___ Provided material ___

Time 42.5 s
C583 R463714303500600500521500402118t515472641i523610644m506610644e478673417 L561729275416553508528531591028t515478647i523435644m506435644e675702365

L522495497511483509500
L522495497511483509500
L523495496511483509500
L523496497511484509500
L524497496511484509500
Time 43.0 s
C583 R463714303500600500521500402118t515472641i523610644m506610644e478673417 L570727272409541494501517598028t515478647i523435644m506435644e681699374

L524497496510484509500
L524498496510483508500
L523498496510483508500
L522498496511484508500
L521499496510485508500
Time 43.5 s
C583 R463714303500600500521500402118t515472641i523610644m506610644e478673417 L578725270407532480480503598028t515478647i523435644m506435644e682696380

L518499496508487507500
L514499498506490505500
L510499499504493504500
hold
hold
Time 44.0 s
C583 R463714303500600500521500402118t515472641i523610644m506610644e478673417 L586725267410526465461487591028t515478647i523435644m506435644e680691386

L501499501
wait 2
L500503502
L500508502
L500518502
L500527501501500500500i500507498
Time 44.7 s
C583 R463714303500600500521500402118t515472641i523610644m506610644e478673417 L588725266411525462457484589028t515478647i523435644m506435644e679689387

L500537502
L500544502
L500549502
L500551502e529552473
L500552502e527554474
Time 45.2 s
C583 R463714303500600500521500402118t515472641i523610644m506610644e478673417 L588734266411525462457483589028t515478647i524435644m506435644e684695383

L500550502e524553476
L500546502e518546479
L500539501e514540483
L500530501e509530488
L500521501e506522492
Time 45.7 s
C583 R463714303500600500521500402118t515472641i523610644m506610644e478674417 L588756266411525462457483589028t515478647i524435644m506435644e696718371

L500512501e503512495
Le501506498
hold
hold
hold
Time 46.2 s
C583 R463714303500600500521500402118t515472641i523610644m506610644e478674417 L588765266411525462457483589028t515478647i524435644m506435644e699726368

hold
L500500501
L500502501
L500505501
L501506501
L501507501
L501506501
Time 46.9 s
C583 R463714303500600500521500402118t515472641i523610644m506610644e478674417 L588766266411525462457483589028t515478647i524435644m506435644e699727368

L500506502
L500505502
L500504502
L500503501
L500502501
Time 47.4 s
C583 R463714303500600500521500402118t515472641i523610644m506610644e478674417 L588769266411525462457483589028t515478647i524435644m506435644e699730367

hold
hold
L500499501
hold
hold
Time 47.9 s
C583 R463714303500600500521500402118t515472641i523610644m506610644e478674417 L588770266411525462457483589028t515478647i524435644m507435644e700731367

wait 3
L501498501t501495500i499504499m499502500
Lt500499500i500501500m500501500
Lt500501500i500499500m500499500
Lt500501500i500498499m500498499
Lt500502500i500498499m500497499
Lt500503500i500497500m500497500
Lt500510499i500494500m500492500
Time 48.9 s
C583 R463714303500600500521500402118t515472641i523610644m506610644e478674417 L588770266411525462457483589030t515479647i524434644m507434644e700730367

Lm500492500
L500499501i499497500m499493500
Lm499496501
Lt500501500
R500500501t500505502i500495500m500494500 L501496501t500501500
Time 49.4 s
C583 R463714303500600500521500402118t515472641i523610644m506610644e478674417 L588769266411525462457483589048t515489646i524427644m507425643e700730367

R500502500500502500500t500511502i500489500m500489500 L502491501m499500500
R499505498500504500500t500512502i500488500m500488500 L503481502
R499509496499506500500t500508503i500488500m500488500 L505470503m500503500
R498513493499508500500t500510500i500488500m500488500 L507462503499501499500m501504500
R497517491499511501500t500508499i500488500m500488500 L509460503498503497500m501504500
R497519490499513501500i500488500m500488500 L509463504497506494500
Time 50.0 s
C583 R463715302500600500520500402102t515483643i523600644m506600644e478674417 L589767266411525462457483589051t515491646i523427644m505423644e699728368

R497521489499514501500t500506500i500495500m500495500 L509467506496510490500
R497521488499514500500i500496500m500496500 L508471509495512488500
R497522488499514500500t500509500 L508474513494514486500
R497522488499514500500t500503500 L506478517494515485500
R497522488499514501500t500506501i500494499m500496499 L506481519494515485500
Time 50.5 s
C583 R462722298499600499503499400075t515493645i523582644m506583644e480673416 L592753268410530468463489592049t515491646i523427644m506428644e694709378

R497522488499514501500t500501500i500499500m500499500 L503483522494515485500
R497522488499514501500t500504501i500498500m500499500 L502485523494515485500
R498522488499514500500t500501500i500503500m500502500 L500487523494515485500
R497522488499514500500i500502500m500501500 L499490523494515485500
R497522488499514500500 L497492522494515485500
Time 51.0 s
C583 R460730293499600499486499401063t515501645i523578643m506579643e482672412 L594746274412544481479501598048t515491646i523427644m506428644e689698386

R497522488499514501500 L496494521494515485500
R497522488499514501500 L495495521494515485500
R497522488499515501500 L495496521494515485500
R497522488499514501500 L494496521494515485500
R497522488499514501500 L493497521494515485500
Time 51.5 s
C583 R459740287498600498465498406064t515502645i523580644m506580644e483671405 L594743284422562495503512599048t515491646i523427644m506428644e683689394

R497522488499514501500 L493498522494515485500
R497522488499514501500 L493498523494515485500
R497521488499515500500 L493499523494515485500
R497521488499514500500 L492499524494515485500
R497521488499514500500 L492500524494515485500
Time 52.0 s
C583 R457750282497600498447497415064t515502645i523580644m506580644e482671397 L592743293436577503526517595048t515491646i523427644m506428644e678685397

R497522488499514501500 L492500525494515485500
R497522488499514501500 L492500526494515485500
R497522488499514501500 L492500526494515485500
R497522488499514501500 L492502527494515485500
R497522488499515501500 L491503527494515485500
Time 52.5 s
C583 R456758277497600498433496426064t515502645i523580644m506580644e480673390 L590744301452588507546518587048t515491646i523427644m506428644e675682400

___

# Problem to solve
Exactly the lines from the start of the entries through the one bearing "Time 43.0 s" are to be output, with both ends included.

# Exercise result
Time 42.5 s
C583 R463714303500600500521500402118t515472641i523610644m506610644e478673417 L561729275416553508528531591028t515478647i523435644m506435644e675702365

L522495497511483509500
L522495497511483509500
L523495496511483509500
L523496497511484509500
L524497496511484509500
Time 43.0 s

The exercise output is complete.